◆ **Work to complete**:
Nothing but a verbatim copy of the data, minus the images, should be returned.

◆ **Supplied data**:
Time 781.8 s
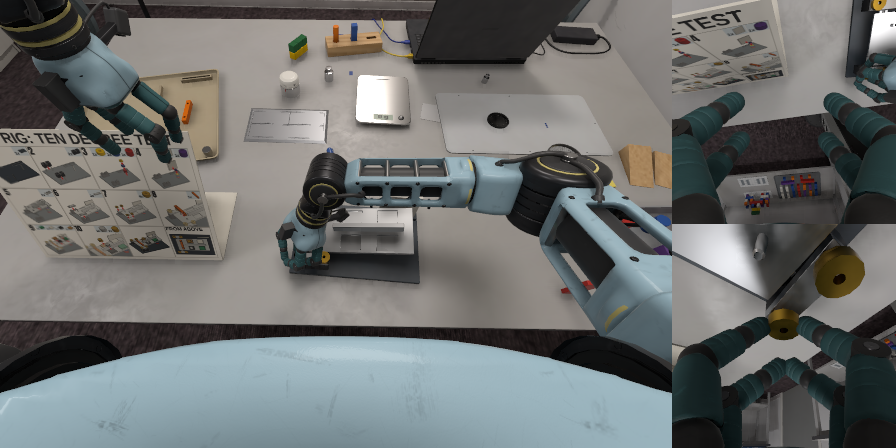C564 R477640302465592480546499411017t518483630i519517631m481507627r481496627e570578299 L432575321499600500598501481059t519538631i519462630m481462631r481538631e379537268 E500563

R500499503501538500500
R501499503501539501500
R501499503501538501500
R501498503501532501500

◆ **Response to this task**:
Time 781.8 s
C564 R477640302465592480546499411017t518483630i519517631m481507627r481496627e570578299 L432575321499600500598501481059t519538631i519462630m481462631r481538631e379537268 E500563

R500499503501538500500
R501499503501539501500
R501499503501538501500
R501498503501532501500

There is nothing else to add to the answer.